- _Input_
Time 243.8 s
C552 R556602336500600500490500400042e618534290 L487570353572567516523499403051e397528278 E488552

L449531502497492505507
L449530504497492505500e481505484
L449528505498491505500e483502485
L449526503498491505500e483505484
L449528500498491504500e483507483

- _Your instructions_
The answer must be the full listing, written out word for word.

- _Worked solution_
Time 243.8 s
C552 R556602336500600500490500400042e618534290 L487570353572567516523499403051e397528278 E488552

L449531502497492505507
L449530504497492505500e481505484
L449528505498491505500e483502485
L449526503498491505500e483505484
L449528500498491504500e483507483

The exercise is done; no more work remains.